10 statements about polynomials. Students label each as always true, sometimes true, or never true, and justify their answer. Link here.

**Card Sort**

24 cards. Each card is either an equation, a graph, or a few statements about the function. Equations are written in a variety of forms — some standard, some factored. Link here.

**Desmos Graph Challenge**

In Desmos Activity Builder, students graph a number of functions that meet specific criteria. Link here.

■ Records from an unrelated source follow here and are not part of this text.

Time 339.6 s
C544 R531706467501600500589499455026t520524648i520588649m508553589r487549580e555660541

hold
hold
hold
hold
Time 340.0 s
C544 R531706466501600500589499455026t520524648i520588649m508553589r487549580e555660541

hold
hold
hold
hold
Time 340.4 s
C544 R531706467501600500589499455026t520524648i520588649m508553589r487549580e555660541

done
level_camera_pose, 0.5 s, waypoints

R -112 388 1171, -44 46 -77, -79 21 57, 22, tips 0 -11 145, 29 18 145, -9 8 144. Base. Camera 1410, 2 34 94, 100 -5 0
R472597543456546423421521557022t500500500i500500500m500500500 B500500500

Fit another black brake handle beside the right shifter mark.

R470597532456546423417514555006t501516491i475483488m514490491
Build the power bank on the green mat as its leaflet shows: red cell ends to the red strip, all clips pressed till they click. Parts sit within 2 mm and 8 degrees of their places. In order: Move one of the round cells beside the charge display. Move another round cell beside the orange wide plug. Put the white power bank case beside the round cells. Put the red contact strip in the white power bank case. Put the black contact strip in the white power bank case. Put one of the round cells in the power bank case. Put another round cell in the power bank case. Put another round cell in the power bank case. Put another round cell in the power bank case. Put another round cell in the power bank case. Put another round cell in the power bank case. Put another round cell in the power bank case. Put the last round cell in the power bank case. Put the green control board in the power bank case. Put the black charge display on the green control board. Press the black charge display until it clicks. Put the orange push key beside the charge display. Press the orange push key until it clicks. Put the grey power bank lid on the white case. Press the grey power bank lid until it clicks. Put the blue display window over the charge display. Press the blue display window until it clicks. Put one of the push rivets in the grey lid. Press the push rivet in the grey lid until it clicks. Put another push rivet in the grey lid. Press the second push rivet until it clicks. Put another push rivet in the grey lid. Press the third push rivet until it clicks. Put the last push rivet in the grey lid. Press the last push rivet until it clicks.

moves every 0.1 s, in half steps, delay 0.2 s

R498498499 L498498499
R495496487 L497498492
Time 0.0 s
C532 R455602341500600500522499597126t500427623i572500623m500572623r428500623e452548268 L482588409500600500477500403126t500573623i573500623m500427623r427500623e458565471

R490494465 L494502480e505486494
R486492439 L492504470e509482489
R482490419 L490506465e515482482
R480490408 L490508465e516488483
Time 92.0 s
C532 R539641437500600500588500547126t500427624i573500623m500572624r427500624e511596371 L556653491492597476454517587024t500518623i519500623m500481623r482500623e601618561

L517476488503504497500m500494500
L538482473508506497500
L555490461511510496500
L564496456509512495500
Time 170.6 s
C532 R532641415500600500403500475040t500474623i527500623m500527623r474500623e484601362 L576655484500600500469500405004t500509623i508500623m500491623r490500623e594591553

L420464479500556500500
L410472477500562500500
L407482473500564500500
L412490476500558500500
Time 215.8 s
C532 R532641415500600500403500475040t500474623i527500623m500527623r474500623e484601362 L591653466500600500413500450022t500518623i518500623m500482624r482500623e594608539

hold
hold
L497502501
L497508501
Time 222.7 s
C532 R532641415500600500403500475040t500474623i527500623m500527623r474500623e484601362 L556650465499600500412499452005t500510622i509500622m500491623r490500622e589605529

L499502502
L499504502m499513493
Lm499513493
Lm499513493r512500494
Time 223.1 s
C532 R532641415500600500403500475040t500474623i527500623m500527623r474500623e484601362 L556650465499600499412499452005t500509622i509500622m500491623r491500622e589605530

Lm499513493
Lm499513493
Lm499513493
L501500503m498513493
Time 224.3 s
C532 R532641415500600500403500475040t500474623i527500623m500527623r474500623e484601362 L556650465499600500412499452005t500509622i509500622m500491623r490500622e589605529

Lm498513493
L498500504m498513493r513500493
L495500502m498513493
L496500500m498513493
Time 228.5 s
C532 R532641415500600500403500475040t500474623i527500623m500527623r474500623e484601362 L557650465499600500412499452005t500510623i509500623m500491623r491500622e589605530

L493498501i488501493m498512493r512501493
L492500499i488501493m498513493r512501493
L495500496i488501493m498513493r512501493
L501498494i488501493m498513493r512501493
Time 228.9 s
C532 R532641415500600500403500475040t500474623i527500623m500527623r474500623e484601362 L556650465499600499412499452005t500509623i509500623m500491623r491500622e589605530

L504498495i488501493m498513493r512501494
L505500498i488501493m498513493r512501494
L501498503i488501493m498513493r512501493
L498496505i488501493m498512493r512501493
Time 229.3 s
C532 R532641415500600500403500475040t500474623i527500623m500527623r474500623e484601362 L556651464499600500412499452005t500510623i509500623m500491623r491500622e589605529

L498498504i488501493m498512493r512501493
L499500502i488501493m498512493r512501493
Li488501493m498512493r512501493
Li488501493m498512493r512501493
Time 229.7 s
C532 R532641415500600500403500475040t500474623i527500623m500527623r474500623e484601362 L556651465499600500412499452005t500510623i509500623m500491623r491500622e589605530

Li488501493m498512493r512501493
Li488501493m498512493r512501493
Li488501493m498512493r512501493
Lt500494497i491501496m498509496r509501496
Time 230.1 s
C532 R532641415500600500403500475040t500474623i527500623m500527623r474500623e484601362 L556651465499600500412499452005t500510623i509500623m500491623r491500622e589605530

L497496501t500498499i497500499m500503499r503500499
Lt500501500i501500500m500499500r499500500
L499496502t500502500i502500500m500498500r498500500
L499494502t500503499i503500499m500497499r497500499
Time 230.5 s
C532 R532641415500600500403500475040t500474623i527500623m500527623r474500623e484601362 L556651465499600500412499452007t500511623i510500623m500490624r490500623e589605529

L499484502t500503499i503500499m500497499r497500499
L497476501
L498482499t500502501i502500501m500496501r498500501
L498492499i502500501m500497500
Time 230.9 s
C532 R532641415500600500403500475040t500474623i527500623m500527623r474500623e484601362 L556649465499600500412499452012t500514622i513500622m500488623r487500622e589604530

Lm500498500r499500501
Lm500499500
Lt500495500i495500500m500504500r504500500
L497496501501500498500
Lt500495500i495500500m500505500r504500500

As a side note, I’m unconvinced that polynomials need to come strictly before rationals. It seems like two *big ideas* at the heart here, which will echo through calculus, are that factored terms in the numerator are zeros, factored terms in the denominator are vertical asymptotes, and factored terms that appear in both the numerator and the denominator are removable discontinuities. I think I may introduce those *big ideas* to start, and then move deeper and deeper, reasoning through end behavior and other interesting properties, linking polynomial and rational functions together whenever possible.

Another interpretation:

I don’t know that I have the grasp on this conception of polynomials and rationals to teach it well, but I really like it. That’s what I get teaching topics for the first time.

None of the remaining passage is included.